高齢化が著しい現在の日本では独居高齢者が増え、医療施設を受診できないケースが増えています。近隣に大きな団地を抱える当院でも独居高齢認知症患者をいかにして受診に結びつけるかが大きな問題となっており、民生委員や包括支援センターの方々と協力しながら日々対応している現状です。病院を受診できない背景には、家族が近くにいないという環境や深刻な経済問題、そして本人の理解力低下による受診拒否があげられます。
受診できない理由
女性の独居高齢者は非常に多く、男性の4倍~5倍と推定されます。独居高齢者女性の多くは様子を見てくれる親族が近くにいないため、病院受診の必要性を誰からも指摘されずに生活しています。生活能力が低下してゆくと、徐々にゴミ処理などの清潔環境を維持できなくなって近くの住民に気づかれるようになるのですが、その時点で多くは認知症に進行しているため「私は何も困っていません。」と援助を拒否し、受診の必要性を認めようとしません。さらにはライフラインを止められ、栄養状態も劣悪となり、緊急保護入院を余儀なくされる事になります。

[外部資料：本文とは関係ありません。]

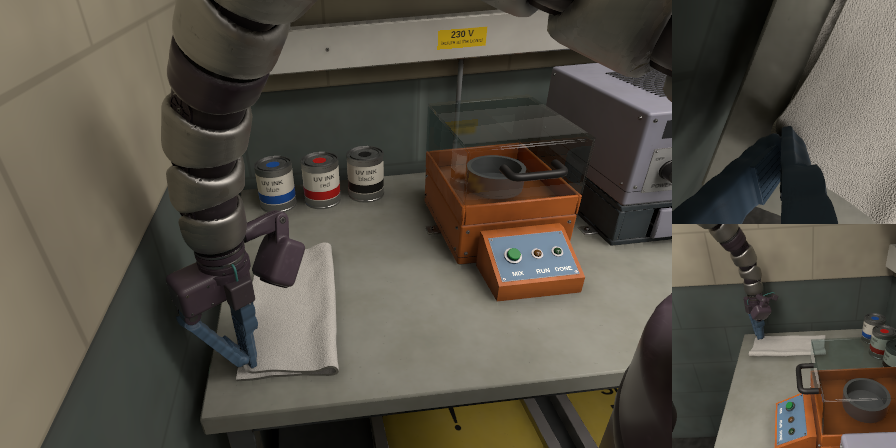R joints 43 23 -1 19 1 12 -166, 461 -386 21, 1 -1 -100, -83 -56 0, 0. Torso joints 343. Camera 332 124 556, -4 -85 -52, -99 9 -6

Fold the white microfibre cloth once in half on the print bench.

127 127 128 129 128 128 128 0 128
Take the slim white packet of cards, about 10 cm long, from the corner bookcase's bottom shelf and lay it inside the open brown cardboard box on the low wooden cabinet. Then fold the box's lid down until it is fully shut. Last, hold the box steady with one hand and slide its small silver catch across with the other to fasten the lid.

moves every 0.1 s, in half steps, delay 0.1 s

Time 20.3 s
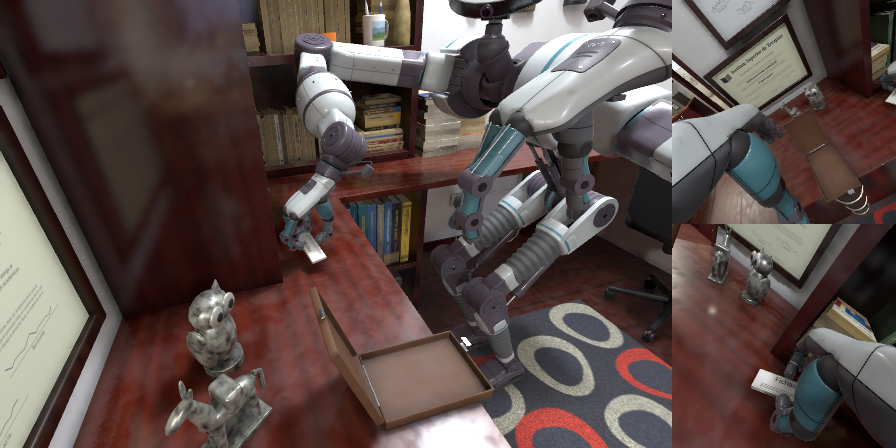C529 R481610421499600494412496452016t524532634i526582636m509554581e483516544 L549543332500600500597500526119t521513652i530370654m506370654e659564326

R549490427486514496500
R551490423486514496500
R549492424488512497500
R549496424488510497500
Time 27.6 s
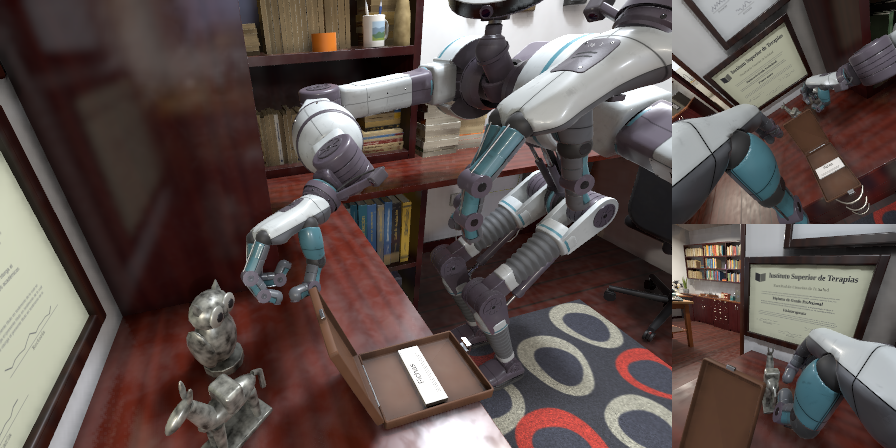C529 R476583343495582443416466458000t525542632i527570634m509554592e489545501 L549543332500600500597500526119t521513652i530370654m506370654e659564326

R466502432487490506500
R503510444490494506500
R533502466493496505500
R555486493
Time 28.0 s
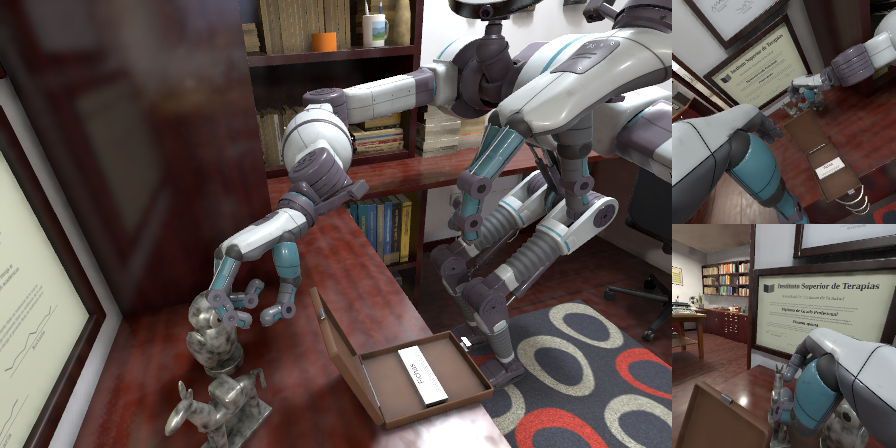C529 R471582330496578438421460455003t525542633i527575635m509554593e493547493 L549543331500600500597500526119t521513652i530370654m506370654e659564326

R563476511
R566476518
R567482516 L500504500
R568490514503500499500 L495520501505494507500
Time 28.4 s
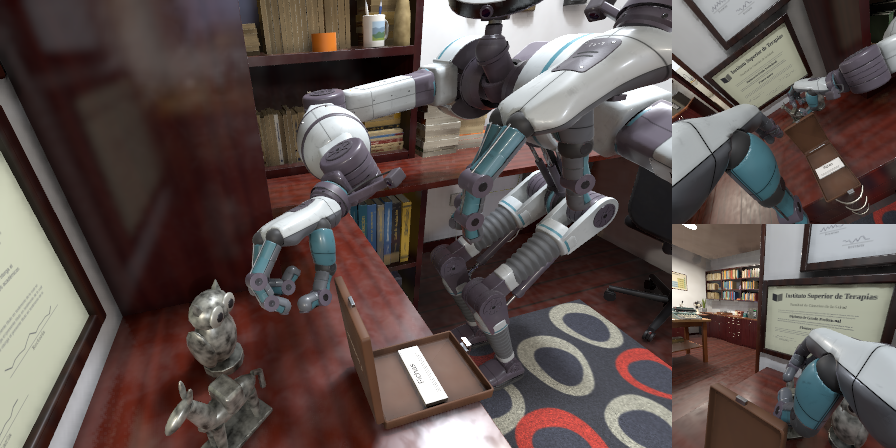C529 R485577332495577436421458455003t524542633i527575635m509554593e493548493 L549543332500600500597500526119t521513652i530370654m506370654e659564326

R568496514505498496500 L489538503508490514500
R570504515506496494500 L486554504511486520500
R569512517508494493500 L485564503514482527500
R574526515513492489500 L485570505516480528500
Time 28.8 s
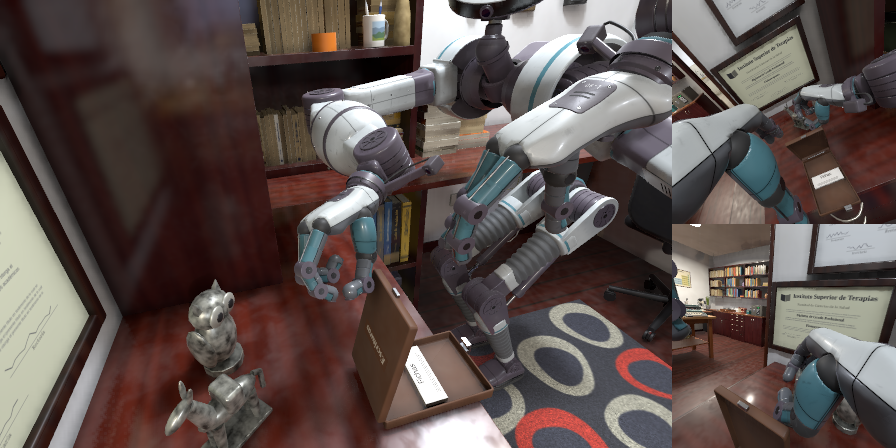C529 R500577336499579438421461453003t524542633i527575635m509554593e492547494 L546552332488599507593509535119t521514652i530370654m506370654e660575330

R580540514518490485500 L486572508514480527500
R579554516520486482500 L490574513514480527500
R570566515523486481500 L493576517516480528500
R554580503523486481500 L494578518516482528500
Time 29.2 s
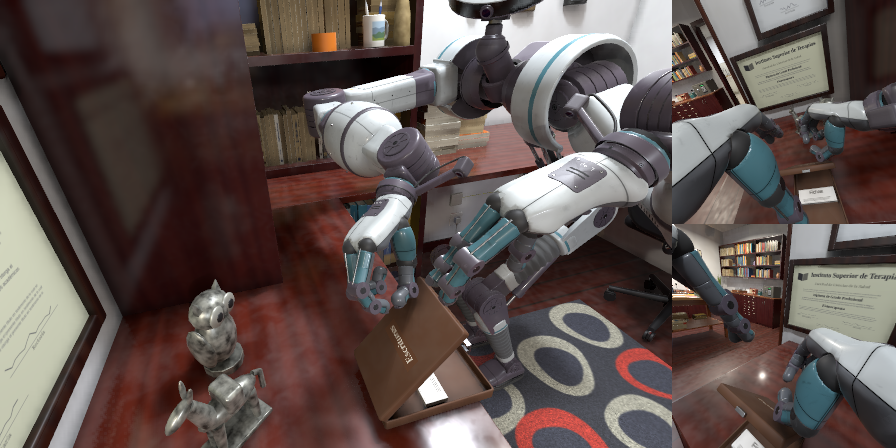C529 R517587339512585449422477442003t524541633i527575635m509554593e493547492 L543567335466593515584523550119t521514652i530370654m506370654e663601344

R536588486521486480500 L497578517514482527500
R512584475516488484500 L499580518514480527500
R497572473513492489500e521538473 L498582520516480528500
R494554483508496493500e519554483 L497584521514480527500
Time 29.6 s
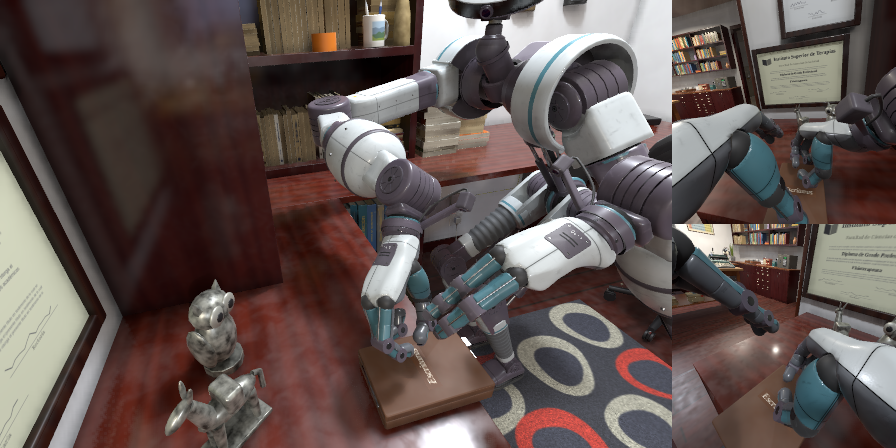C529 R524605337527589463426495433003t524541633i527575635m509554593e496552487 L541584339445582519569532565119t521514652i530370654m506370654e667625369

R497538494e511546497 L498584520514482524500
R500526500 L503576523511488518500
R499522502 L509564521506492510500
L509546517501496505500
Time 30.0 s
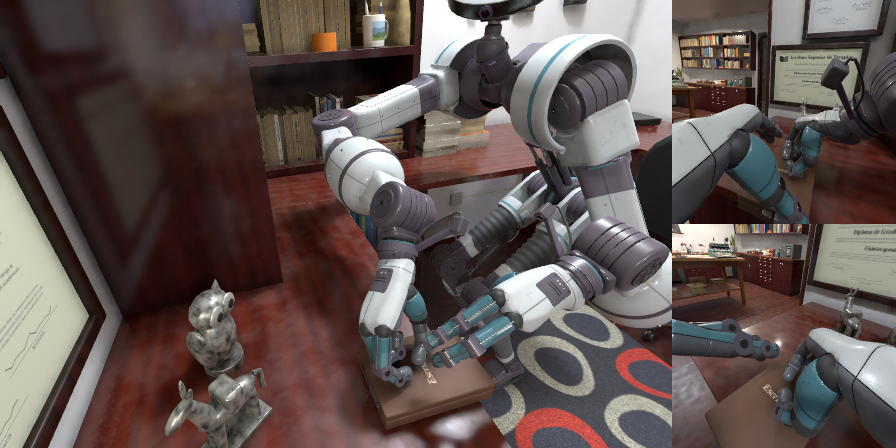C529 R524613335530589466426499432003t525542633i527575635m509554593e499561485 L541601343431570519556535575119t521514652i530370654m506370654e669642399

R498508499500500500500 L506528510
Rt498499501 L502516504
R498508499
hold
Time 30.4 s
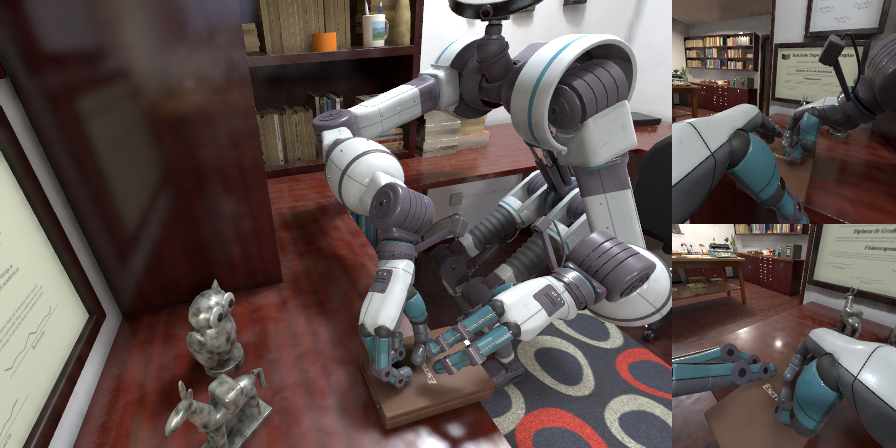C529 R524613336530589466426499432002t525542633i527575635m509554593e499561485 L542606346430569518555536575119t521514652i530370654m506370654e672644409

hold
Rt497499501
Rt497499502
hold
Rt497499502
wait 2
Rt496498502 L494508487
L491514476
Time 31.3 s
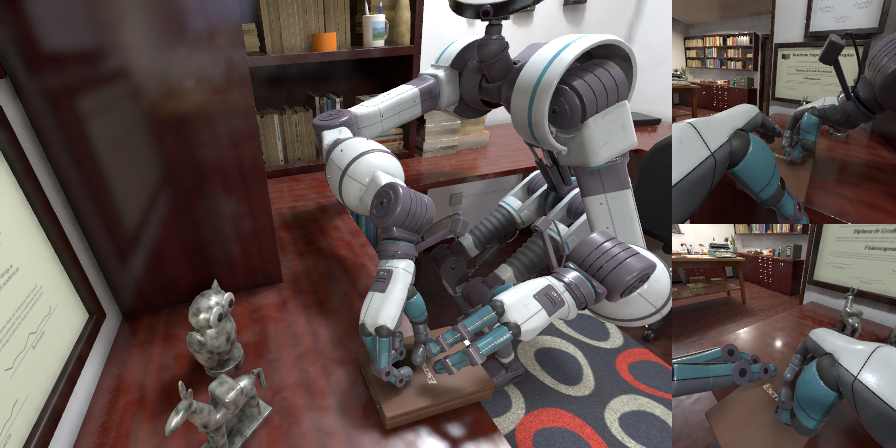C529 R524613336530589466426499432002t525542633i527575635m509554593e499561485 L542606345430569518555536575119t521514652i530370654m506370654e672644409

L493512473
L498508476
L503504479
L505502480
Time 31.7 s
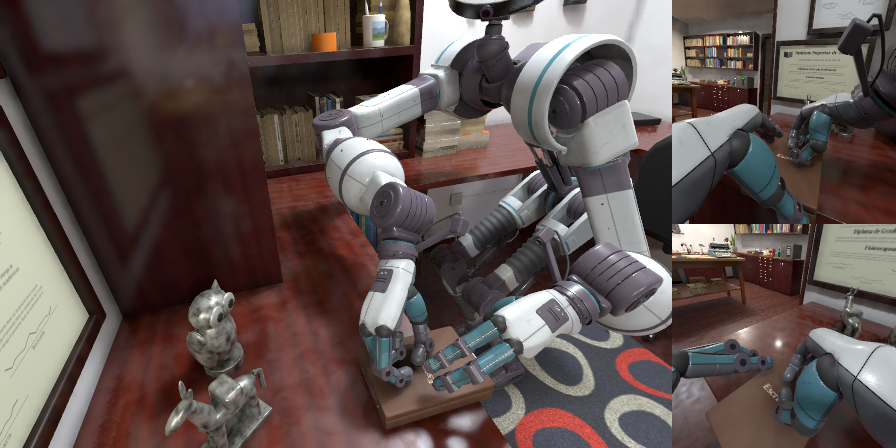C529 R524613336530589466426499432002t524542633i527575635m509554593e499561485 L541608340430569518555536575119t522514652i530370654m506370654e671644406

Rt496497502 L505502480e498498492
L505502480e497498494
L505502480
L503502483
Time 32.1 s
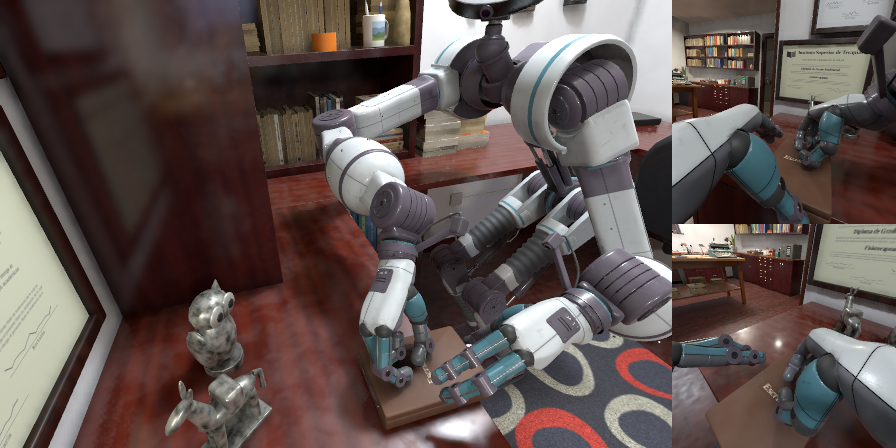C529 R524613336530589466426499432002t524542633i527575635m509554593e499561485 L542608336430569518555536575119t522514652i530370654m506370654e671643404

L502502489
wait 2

配偶者と同居の場合でもその配偶者がほとんど年上で生活能力が低下していたり、同時に認知症を発症している事も多く、夫婦間での介護体制が機能していません。男性の高齢認知症では独居は少なく、家族との同居が多くを占めます。そのため女性よりもかかりつけ医が病状を把握しやすいのですが、興奮ぎみの状態、怒りっぽい状態、暴言などの症状で周囲を巻き込んで介護が難しくなっているケースが多くみられます。
対応と今後の課題
配偶者との年齢差や平均寿命の違いから独居高齢認知症者の割合は圧倒的に女性が多くなっています。炊事、掃除、洗濯などは彼女たちが長くやってきた聖域ですので、他人に入られたくないという心理が働き干渉を嫌がる傾向があります。相談員や民生委員と共に現場に足を運んで説得を試みても受診や介護介入を受け入れてもらえません。このような状態に陥っている独居認知症高齢者は都会の中に確実に増えています。声なき声と呼ぶべきかも知れません。
サービスを拒否する単身認知症患者の中にはうつ状態の人が多いというデータもあり、日頃からネットワークを密に構築し、より早い段階でその徴候を評価できるようになれば道筋が見えてくるかもしれません。あくまでも個人には自己決定権がありますのでそれを尊重しつつ最善の対応策を考えることになります。問題解決は容易ではありませんが、医療と行政を巻き込んだ、よりきめ細やかな弱者対策の拡充が必要になっているように感じます。